[nvmewin] SCSI Translation Issues

Chang, Alex Alex.Chang at idt.com
Mon Mar 11 11:21:06 PDT 2013


Thanks a lot, Neal, for your feedback.

Regards,
Alex

________________________________
From: Neal Galbo (ngalbo) [mailto:ngalbo at micron.com]
Sent: Monday, March 11, 2013 10:55 AM
To: Judy Brock-SSI; Kong, Kwok; Chang, Alex; nvmewin at lists.openfabrics.org
Subject: RE: SCSI Translation Issues

Better late, then never.


รจ Would a SCSI expert please explain what the driver (or a SCSI device) is supposed to do when the number of request LBA is 0 ?

Depends upon the command. With SCSI READ/WRITE 6 command, a zero value means transfer 256 LBA's. For READ/WRITE (10, 12,16,32) the specs say the following:
A TRANSFER LENGTH field set to zero specifies that no logical blocks shall be read. This condition shall not be
considered an error.
... meaning the command completes successfully; just no data is transferred, as Judy mentioned.

A zero transfer length is common in loops of read/write commands where the remaining LBA transfer length is calculated and where the test for loop termination is done AFTER the command has been sent. SCSI programmers expect this behavior for zero length transfers.

-Neal


From: nvmewin-bounces at lists.openfabrics.org [mailto:nvmewin-bounces at lists.openfabrics.org] On Behalf Of Judy Brock-SSI
Sent: Tuesday, March 05, 2013 11:09 PM
To: Kong, Kwok; Chang, Alex; nvmewin at lists.openfabrics.org
Subject: Re: [nvmewin] SCSI Translation Issues

I agree with Kwok regarding how to translate #2 below. For SCSI, requesting  a transfer of zero LBAs is not considered an error - it just means no LBAs will be transferred.

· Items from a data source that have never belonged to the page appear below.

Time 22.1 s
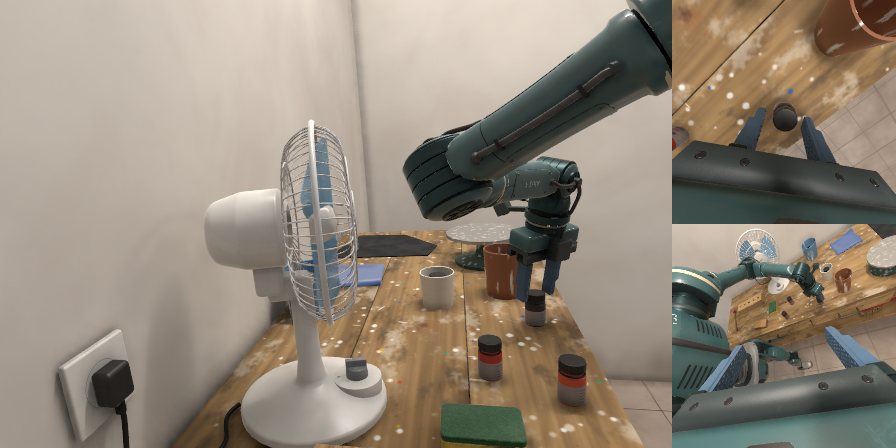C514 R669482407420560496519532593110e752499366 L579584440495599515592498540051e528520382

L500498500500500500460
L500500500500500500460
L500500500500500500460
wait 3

Mapping this to simply returning 'OK' status for NVMe is the functional equivalent.

Judy

From: nvmewin-bounces at lists.openfabrics.org [mailto:nvmewin-bounces at lists.openfabrics.org] On Behalf Of Kong, Kwok
Sent: Tuesday, March 05, 2013 6:00 PM
To: Chang, Alex; nvmewin at lists.openfabrics.org
Subject: Re: [nvmewin] SCSI Translation Issues

Alex,

I think #1 and #3 are bugs in the driver and should be fixed according to your suggestion.  I am ok for you to fix them.

#2. CDB request 0 LBA.

NVMe requires the number of LBA requested to be 0's.  The minimum number of LBA requested is 1. A request of 0 LBA cannot be sent to a NVMe device.
In my view, the driver should return "OK" status to the port driver immediately without any further processing when the number of LBA requested is 0.
Since the request size is 0, the driver has completed the request with exactly 0 byte of data being transferred. (means no action is required).

Any other opinion on what the driver should do when the number of LBA requested is 0 ?

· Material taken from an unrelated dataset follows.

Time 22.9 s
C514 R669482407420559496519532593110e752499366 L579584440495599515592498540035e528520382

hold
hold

Would a SCSI expert please explain what the driver (or a SCSI device) is supposed to do when the number of request LBA is 0 ?

Thanks

-Kwok



From: nvmewin-bounces at lists.openfabrics.org<mailto:nvmewin-bounces at lists.openfabrics.org> [mailto:nvmewin-bounces at lists.openfabrics.org] On Behalf Of Chang, Alex
Sent: Monday, March 04, 2013 5:03 PM
To: nvmewin at lists.openfabrics.org<mailto:nvmewin at lists.openfabrics.org>
Subject: [nvmewin] SCSI Translation Issues

Hi all,

After reviewing the translation codes from SCSI to NVMe more carefully, it seems there are some potential issues we might want to address sooner than later:
1. We don't handle buffer over/under run cases for read/write commands. For example, when the number of LBAs coded in CDB requires larger buffer size than indicated in DataTransferLength of SRB, the driver needs to return Check Condition and proper status. In under-run case, driver needs to mark down the actual transfer size in DataTransferLength before completing the request back to Storport.
2. How do we handle the case when the number of LBAs coded in CDB is zero? I think the number of LBAs for read/write commands is 0's based defined in NVMe specification. Is it a valid case?
3. For Read6/Write6, there is only one byte (byte 4) in CDB to indicate the transfer length. When the value of byte 4 is zero, it indicates the number of LBAs to transfer is 256. In that case, what driver does is subtracting 1 from 0 and assigning 0xFFFF to DW12. Apparently, it's a known bug.

I can fix the potential issues mentioned above. However, I need you inputs regarding how we are going to handle #2.